Babylon.  The most luxurious nation on earth.  Every one of us benefits from the free market juggernaut, the control of oil fields by friendly dictators, and the expansion of American franchises into nearly every corner of the globe, sending a steady stream of money to our economy here at home.

Do I want to live in a less privileged nation?  I do not.  No matter my protests, no matter my awareness, I am of Babylon and I shall suffer its eventual fate.

No one expects that fate to come too quickly.  Yes, the financial system almost crashed a few years ago.  Yes, the value of the dollar has plummeted thanks to inflation caused by deficit spending.  Yes, droughts, fires, and floods have ravaged farms and communities across the country.  Yes, climate change has dried out lakes and even eliminated winter for some people, making me wonder if the prophecies of Joel aren’t already upon us.

But we’re still okay for a while, right? (Ordinary World)

I wrote these words four years ago.  After Ordinary World was published, I wondered whether I’d been too dramatic, comparing the U.S. with Revelation’s land of idolatry, corruption, and conspicuous wealth.  I no longer have these doubts.  Our nation is run by the wealthiest people in the world, the heads of mega-corporations who purchase influence in our supposed republic.  Christian values of helping the poor, welcoming the refugee, and loving our neighbor have been replaced with self-centeredness, xenophobia, and the worship of wealth.  Trye community has been replaced with FaceBook and false dialog that does little if anything to promote understanding.  When confronted with mass violence, we no longer ask, “What could make people do this and what can we do about it?”  Instead, we dismiss their suffering and talk about controlling their access to weapons.

Perhaps it’s a coincidence that we’ve had five neo-liberal presidents, beginning with Ronald Reagan, which seem to correspond with the five fallen kings of Revelation 17:10.  And that the presumptive favorite, Hillary Clinton, is yet another neo-liberal, and one who supports military action all over the world.  Revelation predicts one more “king” after this one, and then the Beast.  And it predicts that Babylon will burn.

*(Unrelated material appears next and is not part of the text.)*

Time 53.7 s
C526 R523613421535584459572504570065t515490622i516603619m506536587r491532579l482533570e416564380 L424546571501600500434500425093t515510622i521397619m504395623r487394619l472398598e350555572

But it’s not speculation to observe that we have sold our well-being for the short-term gain of a few.  Our spending on prisons has grown three times faster than our spending on schools.  The wealthiest Americans now have a greater share of this nation’s wealth than at any time since the Great Depression.  “Soft money” campaign contributions to presidential candidates ballooned from $105 million in 1992 to $2 billion in 2012.  That’s a 20-fold increase!  Meanwhile, our national debt now stands at more than six times our national income from taxes.  That’s like earning $50,000 a year and having to make payments on $300,000 in credit card debt.

We have ransomed our future.  And we’ve done it at the expense of the middle class and the poor.

Does this warrant a religious judgement?  Consider the words of Isaiah:

Ah, you who join house to house,
    who add field to field,
until there is room for no one but you,
    and you are left to live alone
    in the midst of the land!
The Lord of hosts has sworn in my hearing:
Surely many houses shall be desolate,
    large and beautiful houses, without inhabitant. (Isaiah 5:8-9)

Or Deuteronomy 23:15-16:

You shall not hand over to his master a slave who has escaped from his master to you. He shall live with you in your midst, in the place which he shall choose in one of your towns where it pleases him; you shall not mistreat him.

Or Matthew 25:35:

For I was hungry, and you gave Me something to eat; I was thirsty, and you gave Me something to drink; I was a stranger, and you invited Me in…

Or, more frighteningly, Matthew 25:45-46:

Then he will answer them, ‘Truly I tell you, just as you did not do it to one of the least of these, you did not do it to me.’  And these will go away into eternal punishment, but the righteous into eternal life.

As a nation, we have turned our back on our values.  We are destroying ourselves.  And we are making plenty of enemies in the process, both within and without.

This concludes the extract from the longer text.